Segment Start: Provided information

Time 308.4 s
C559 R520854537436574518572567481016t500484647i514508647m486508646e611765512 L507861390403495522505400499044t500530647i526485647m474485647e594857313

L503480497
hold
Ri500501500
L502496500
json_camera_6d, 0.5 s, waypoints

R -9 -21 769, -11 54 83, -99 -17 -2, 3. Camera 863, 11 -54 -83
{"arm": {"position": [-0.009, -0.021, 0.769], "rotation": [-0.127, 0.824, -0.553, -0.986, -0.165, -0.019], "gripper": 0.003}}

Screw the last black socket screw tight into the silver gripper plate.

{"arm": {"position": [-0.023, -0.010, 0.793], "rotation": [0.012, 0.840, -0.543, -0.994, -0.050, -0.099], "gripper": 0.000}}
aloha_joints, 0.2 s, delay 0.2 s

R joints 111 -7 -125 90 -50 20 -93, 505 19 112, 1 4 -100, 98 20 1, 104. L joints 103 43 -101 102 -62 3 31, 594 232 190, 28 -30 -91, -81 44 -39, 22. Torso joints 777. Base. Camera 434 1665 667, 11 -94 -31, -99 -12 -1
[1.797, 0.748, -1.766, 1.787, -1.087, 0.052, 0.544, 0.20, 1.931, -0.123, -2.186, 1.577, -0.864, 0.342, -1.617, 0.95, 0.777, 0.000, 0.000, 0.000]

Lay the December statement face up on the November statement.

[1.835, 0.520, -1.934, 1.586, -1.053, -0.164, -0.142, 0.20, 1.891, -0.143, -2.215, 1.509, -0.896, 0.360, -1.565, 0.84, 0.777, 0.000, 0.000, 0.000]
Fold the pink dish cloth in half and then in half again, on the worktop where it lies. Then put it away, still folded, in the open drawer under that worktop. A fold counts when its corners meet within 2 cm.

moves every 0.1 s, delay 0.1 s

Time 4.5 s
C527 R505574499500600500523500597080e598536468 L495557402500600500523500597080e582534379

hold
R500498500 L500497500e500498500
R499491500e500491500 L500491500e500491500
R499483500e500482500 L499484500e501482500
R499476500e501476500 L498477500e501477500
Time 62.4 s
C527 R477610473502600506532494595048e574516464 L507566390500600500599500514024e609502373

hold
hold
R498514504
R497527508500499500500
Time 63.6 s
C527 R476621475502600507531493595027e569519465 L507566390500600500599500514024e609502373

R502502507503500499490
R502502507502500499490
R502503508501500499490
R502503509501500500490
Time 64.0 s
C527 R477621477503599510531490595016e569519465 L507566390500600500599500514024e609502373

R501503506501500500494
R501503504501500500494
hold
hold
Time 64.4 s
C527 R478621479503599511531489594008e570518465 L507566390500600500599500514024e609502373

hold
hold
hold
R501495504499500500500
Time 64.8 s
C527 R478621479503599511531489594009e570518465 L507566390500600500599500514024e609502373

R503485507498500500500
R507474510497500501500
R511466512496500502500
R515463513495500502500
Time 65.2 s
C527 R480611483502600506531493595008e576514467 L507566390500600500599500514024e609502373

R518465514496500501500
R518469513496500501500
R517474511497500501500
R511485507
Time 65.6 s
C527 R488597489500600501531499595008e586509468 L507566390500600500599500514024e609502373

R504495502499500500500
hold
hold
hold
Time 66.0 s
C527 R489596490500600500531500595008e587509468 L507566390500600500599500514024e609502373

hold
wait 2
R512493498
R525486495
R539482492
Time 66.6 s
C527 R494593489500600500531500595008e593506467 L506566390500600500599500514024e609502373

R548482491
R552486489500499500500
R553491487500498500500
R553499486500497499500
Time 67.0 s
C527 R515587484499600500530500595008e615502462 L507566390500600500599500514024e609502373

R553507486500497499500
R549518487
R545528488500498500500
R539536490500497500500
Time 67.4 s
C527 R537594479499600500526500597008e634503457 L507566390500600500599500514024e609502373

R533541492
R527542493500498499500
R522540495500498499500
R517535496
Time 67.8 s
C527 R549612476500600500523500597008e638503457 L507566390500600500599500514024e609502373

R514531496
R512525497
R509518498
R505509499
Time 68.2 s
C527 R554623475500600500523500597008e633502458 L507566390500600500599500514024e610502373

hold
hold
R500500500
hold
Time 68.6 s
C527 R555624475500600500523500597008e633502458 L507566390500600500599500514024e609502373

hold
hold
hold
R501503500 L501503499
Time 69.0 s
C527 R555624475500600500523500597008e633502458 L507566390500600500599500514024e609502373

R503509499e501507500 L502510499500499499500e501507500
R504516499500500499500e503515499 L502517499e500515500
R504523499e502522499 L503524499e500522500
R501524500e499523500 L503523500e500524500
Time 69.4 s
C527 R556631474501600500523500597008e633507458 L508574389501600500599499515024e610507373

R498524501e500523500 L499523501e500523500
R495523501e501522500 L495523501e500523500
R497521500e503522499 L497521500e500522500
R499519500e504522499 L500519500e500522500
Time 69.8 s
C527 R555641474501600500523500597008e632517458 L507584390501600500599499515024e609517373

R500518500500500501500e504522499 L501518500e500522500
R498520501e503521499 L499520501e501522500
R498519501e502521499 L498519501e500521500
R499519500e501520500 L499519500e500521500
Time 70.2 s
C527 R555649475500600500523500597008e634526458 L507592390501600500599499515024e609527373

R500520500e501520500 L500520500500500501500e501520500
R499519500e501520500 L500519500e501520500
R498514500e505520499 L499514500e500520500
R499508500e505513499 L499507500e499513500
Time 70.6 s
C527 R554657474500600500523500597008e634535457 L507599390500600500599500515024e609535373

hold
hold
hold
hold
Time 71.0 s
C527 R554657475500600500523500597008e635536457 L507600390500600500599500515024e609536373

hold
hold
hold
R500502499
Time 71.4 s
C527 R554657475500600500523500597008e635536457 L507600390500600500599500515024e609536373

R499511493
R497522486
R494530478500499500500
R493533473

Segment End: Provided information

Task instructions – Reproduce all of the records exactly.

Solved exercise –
Time 308.4 s
C559 R520854537436574518572567481016t500484647i514508647m486508646e611765512 L507861390403495522505400499044t500530647i526485647m474485647e594857313

L503480497
hold
Ri500501500
L502496500
json_camera_6d, 0.5 s, waypoints

R -9 -21 769, -11 54 83, -99 -17 -2, 3. Camera 863, 11 -54 -83
{"arm": {"position": [-0.009, -0.021, 0.769], "rotation": [-0.127, 0.824, -0.553, -0.986, -0.165, -0.019], "gripper": 0.003}}

Screw the last black socket screw tight into the silver gripper plate.

{"arm": {"position": [-0.023, -0.010, 0.793], "rotation": [0.012, 0.840, -0.543, -0.994, -0.050, -0.099], "gripper": 0.000}}
aloha_joints, 0.2 s, delay 0.2 s

R joints 111 -7 -125 90 -50 20 -93, 505 19 112, 1 4 -100, 98 20 1, 104. L joints 103 43 -101 102 -62 3 31, 594 232 190, 28 -30 -91, -81 44 -39, 22. Torso joints 777. Base. Camera 434 1665 667, 11 -94 -31, -99 -12 -1
[1.797, 0.748, -1.766, 1.787, -1.087, 0.052, 0.544, 0.20, 1.931, -0.123, -2.186, 1.577, -0.864, 0.342, -1.617, 0.95, 0.777, 0.000, 0.000, 0.000]

Lay the December statement face up on the November statement.

[1.835, 0.520, -1.934, 1.586, -1.053, -0.164, -0.142, 0.20, 1.891, -0.143, -2.215, 1.509, -0.896, 0.360, -1.565, 0.84, 0.777, 0.000, 0.000, 0.000]
Fold the pink dish cloth in half and then in half again, on the worktop where it lies. Then put it away, still folded, in the open drawer under that worktop. A fold counts when its corners meet within 2 cm.

moves every 0.1 s, delay 0.1 s

Time 4.5 s
C527 R505574499500600500523500597080e598536468 L495557402500600500523500597080e582534379

hold
R500498500 L500497500e500498500
R499491500e500491500 L500491500e500491500
R499483500e500482500 L499484500e501482500
R499476500e501476500 L498477500e501477500
Time 62.4 s
C527 R477610473502600506532494595048e574516464 L507566390500600500599500514024e609502373

hold
hold
R498514504
R497527508500499500500
Time 63.6 s
C527 R476621475502600507531493595027e569519465 L507566390500600500599500514024e609502373

R502502507503500499490
R502502507502500499490
R502503508501500499490
R502503509501500500490
Time 64.0 s
C527 R477621477503599510531490595016e569519465 L507566390500600500599500514024e609502373

R501503506501500500494
R501503504501500500494
hold
hold
Time 64.4 s
C527 R478621479503599511531489594008e570518465 L507566390500600500599500514024e609502373

hold
hold
hold
R501495504499500500500
Time 64.8 s
C527 R478621479503599511531489594009e570518465 L507566390500600500599500514024e609502373

R503485507498500500500
R507474510497500501500
R511466512496500502500
R515463513495500502500
Time 65.2 s
C527 R480611483502600506531493595008e576514467 L507566390500600500599500514024e609502373

R518465514496500501500
R518469513496500501500
R517474511497500501500
R511485507
Time 65.6 s
C527 R488597489500600501531499595008e586509468 L507566390500600500599500514024e609502373

R504495502499500500500
hold
hold
hold
Time 66.0 s
C527 R489596490500600500531500595008e587509468 L507566390500600500599500514024e609502373

hold
wait 2
R512493498
R525486495
R539482492
Time 66.6 s
C527 R494593489500600500531500595008e593506467 L506566390500600500599500514024e609502373

R548482491
R552486489500499500500
R553491487500498500500
R553499486500497499500
Time 67.0 s
C527 R515587484499600500530500595008e615502462 L507566390500600500599500514024e609502373

R553507486500497499500
R549518487
R545528488500498500500
R539536490500497500500
Time 67.4 s
C527 R537594479499600500526500597008e634503457 L507566390500600500599500514024e609502373

R533541492
R527542493500498499500
R522540495500498499500
R517535496
Time 67.8 s
C527 R549612476500600500523500597008e638503457 L507566390500600500599500514024e609502373

R514531496
R512525497
R509518498
R505509499
Time 68.2 s
C527 R554623475500600500523500597008e633502458 L507566390500600500599500514024e610502373

hold
hold
R500500500
hold
Time 68.6 s
C527 R555624475500600500523500597008e633502458 L507566390500600500599500514024e609502373

hold
hold
hold
R501503500 L501503499
Time 69.0 s
C527 R555624475500600500523500597008e633502458 L507566390500600500599500514024e609502373

R503509499e501507500 L502510499500499499500e501507500
R504516499500500499500e503515499 L502517499e500515500
R504523499e502522499 L503524499e500522500
R501524500e499523500 L503523500e500524500
Time 69.4 s
C527 R556631474501600500523500597008e633507458 L508574389501600500599499515024e610507373

R498524501e500523500 L499523501e500523500
R495523501e501522500 L495523501e500523500
R497521500e503522499 L497521500e500522500
R499519500e504522499 L500519500e500522500
Time 69.8 s
C527 R555641474501600500523500597008e632517458 L507584390501600500599499515024e609517373

R500518500500500501500e504522499 L501518500e500522500
R498520501e503521499 L499520501e501522500
R498519501e502521499 L498519501e500521500
R499519500e501520500 L499519500e500521500
Time 70.2 s
C527 R555649475500600500523500597008e634526458 L507592390501600500599499515024e609527373

R500520500e501520500 L500520500500500501500e501520500
R499519500e501520500 L500519500e501520500
R498514500e505520499 L499514500e500520500
R499508500e505513499 L499507500e499513500
Time 70.6 s
C527 R554657474500600500523500597008e634535457 L507599390500600500599500515024e609535373

hold
hold
hold
hold
Time 71.0 s
C527 R554657475500600500523500597008e635536457 L507600390500600500599500515024e609536373

hold
hold
hold
R500502499
Time 71.4 s
C527 R554657475500600500523500597008e635536457 L507600390500600500599500515024e609536373

R499511493
R497522486
R494530478500499500500
R493533473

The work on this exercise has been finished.